Persepoli, edificata da operai e artigiani pagati e non da schiavi, è l’idea incompiuta di grandezza, materializzata nella maestosa città-palazzo da Dario il Grande, ereditata da Ciro il Grande, il fondatore del grande Impero Achemenide di Persia che liberò gli Ebrei dalla schiavitù di Babilonia. Un altopiano inaridito dal sole e dal gelo degli inverni, dove si è fatta una parte importante della storia del mondo. Il Palazzo di Primavera creato per celebrare le feste di inizio anno era la summa dell’architettura e della scultura del tempo. Distrutta da Alessandro Magno come vendetta per il saccheggio di Atene durante le guerre persiane. E che dire delle monumentali tombe rupestri di Dario I e II, Serse, Artaserse scavate in pareti verticali di roccia rosa, che ricordano le atmosfere di Petra in Giordania?
Ma soprattutto: la gente. Integralisti dell’accoglienza, fanatici dell’ospitalità con le loro armi di accoglienza di massa e minacciose offerte di tè. Cordialità, simpatia, sorridente curiosità e desiderio di conoscere l’opinione dell’ospite straniero, ci hanno fatto sentire ospiti graditi all’interno di una comunità che bandisce la solitudine. Ognuno può sentirsi parte di un tutto, parte del creato. Qualcuno ha scritto, con ragione: ”dall’Iran si ritorna più gentili”.

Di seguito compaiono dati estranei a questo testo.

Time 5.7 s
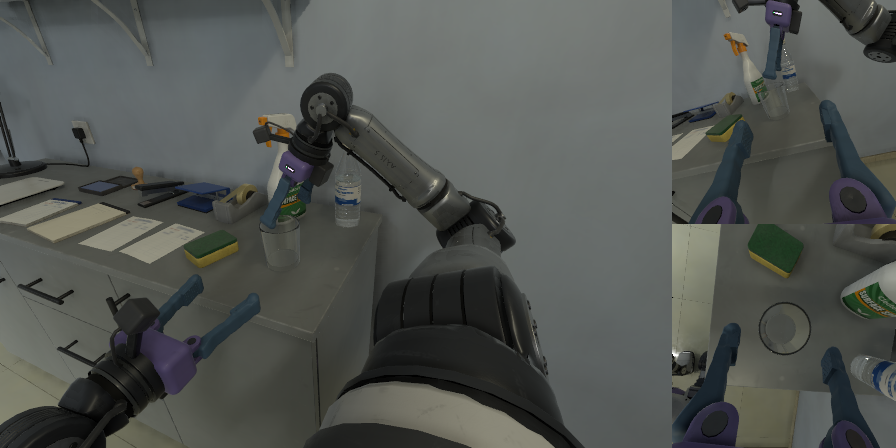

Prima dei saluti torno a Shiraz, alla tomba-giardino di Hafez, dove l’amico Massoud ha letto, commosso, fra il tramonto e la notte, alcuni versi del grande poeta. Ripercorro quel momento quasi a celebrare con lui il rito del faal-e Hafez: l’interpretazione del proprio destino traendo spunto dalla lettura di alcuni versi dell’Usignolo di Shiraz in una pagina aperta (non) a caso: “Scorra, scorra per sempre questo nostro ruscello, che fa, con le sue limpide acque, senza fine la vita. Fra i sereni abitati e le liete radure lo zefiro fresco, dell’ambra, ha il profumo. Vieni a Shiraz tra la sua gente a cercare grazie celestiali”.